Manipulating results
- You call the group(groupNumber) method on a matcher to retrieve the value of a group match.
- There is no method for directly replacing the contents of a group submatch, but it is easy to write code such as:
value = value.substring(0, matcher.start(1)) + "#" + value.substring(matcher.end(1));
Warnings
- Be careful that once a matcher is created, it is created for a whole content (string). The content is copied onto the matcher so later changing the original content won't change the content of the matcher: it can lead to subtle bugs.
Regular expressions in Groovy
- Groovy has the following shortcuts:
- ==~ for matches().
- =~ for creating a matcher. The matcher is coerced to a Boolean via its find() method, thus you can write stuff like
if ("hello" =~ /hel/)
Be careful to include parenthesis in the following case:
if (! ("hello" =~ /hal/))
- A pattern can be directly created via ~/foo/.
Escaping
- If you use / / to create a regular expression, you need to escape the slashes. All escaping is done through a single backslash (rather than 2 backslashes when using a String). For instance:
/(url\(\"http:\/\/(.*?))\"/
- List of characters to escape:
- double quotes,
- slashes,
- parenthesis.
- If you use a regular expression in String mode, and you wish to match a literal $, you must use three slashes:
myString.replaceAll("\\\$\\{variable\\}", "something")
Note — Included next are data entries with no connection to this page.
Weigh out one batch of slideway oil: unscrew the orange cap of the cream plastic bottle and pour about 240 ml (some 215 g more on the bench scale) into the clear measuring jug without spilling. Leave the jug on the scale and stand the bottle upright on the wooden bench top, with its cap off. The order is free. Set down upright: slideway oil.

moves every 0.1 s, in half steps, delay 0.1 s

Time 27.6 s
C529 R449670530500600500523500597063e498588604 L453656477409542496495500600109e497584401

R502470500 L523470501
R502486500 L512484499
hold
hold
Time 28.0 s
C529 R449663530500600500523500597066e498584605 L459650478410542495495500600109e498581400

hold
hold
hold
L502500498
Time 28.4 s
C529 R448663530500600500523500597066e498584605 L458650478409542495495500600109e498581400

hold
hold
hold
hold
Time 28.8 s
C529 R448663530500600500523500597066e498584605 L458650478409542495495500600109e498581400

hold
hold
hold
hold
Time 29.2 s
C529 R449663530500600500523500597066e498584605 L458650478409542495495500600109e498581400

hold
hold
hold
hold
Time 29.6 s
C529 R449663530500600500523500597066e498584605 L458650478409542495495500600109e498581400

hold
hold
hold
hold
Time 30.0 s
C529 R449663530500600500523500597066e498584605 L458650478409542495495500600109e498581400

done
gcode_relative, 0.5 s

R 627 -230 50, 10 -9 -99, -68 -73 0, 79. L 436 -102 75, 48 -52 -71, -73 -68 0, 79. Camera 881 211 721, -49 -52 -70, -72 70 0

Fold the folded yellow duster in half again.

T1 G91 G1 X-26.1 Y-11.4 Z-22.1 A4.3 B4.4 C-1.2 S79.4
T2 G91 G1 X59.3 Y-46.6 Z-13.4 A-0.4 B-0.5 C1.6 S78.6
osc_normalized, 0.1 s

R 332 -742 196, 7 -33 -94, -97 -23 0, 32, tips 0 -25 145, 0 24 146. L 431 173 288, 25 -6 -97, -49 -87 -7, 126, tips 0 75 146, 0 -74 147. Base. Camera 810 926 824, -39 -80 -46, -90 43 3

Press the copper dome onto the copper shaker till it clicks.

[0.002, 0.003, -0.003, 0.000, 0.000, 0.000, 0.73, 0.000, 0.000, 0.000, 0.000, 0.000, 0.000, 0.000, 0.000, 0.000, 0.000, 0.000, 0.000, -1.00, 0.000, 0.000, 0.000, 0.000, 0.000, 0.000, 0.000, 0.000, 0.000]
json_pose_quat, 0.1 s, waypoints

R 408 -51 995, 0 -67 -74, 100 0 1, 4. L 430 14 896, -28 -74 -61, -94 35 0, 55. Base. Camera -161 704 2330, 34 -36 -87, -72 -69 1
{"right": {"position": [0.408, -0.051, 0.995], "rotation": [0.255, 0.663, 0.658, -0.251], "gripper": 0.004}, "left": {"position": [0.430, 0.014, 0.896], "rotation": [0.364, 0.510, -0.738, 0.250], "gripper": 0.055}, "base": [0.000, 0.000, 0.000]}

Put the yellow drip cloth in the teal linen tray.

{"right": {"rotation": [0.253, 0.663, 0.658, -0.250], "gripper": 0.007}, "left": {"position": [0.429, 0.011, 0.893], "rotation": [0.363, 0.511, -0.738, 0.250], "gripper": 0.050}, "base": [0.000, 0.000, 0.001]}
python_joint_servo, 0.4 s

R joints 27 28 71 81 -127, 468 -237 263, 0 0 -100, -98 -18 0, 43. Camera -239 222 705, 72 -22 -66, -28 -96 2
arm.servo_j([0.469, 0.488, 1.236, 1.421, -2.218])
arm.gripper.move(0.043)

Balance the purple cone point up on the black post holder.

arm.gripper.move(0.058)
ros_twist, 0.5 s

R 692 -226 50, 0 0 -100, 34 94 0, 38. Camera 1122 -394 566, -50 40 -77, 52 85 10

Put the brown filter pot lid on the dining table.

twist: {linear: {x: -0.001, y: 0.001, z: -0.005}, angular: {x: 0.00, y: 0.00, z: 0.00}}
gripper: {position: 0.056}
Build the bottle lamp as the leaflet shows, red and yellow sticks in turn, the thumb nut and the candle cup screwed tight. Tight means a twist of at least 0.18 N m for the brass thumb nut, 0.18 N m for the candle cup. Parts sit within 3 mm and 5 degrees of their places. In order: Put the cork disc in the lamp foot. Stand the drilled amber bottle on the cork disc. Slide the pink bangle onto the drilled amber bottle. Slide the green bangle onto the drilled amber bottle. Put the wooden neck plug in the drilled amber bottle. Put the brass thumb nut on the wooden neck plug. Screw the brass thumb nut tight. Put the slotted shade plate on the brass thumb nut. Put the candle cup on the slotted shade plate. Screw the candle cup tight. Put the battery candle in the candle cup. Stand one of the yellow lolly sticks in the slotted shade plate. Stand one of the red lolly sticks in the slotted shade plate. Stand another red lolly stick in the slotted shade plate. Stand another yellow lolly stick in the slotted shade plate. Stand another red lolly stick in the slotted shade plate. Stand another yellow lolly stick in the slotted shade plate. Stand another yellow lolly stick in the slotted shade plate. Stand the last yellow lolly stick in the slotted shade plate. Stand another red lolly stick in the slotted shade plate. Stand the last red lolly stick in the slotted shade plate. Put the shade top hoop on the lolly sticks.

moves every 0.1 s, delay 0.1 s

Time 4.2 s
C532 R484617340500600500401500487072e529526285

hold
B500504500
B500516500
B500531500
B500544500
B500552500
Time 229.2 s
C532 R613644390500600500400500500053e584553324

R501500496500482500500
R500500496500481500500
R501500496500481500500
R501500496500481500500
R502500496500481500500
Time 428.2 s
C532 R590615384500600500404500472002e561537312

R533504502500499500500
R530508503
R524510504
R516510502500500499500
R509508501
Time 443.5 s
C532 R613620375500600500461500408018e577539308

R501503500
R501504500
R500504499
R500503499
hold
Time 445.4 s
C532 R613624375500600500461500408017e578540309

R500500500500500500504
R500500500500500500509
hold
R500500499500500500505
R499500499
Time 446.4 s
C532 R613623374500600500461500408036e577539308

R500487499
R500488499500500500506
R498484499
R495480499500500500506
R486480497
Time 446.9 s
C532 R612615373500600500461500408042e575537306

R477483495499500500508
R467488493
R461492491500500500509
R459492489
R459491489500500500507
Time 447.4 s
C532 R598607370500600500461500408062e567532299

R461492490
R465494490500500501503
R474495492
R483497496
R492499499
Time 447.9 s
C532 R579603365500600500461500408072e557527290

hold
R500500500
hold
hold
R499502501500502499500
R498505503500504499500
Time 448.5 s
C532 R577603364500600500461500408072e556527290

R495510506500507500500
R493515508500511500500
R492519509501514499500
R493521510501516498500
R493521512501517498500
- It is NOT necessary to escape single quotes.
Regular expressions in JavaScript
- Be careful that there is no DOTALL mode on JS. \n will match a newline, independently of the OS representation, on Firefox but NOT on Opera (at least; maybe also on IE). So if you need to match any character the best is to use:
[\s\S]
rather than . with DOTALL mode. Do not use (.|\n) and do not use (.|[\s\S])! The second may seem to work but will actually freeze the JS execution engine on complex matches.
- You can use the following function to quote a literal string for a regular expression (same as using \Q and \E in Java):
regularExpressionLiteral = regularExpressionLiteral(new RegExp("[.\\\\+*?\\[\\^\\]$(){}=!<>|:\\-]", "g"), "\\$&");new RegExp("[.\\\\+*?\\[\\^\\]$(){}=!<>|:\\-]", "g"), "\\$&");
Regular expressions in Python
Official documentation available here.
Basic Operations
You can perform two basic operations: search and match. In Perl, search is always used.
- match(): Determine if the RE matches at the beginning of the string.
- search(): Scan through a string, looking for any location where this RE matches.
Regular Expressions in PHP
Things worth keeping in mind:
- It is better to code your patterns in single quote strings, as it then won't interpret variables starting with $. Note if you use double-quote encoding, just typing a backslash (\) character in front of the $ in the hope that it won't expand the variable WON'T work - as $ is already a special character within regular expressions.
- Apparently patterns need a delimiter if your beginning or ending characters are special - typically you can just use "/" at the start and the end of the pattern.
Functions
- Use preg_match if you want to get some data inside a string via a regular expression. You can access the groups you created via $matches[1], $matches[2], etc...
preg_match($pattern, $data, $matches);
- Use preg_replace if you want to replace some data inside a string.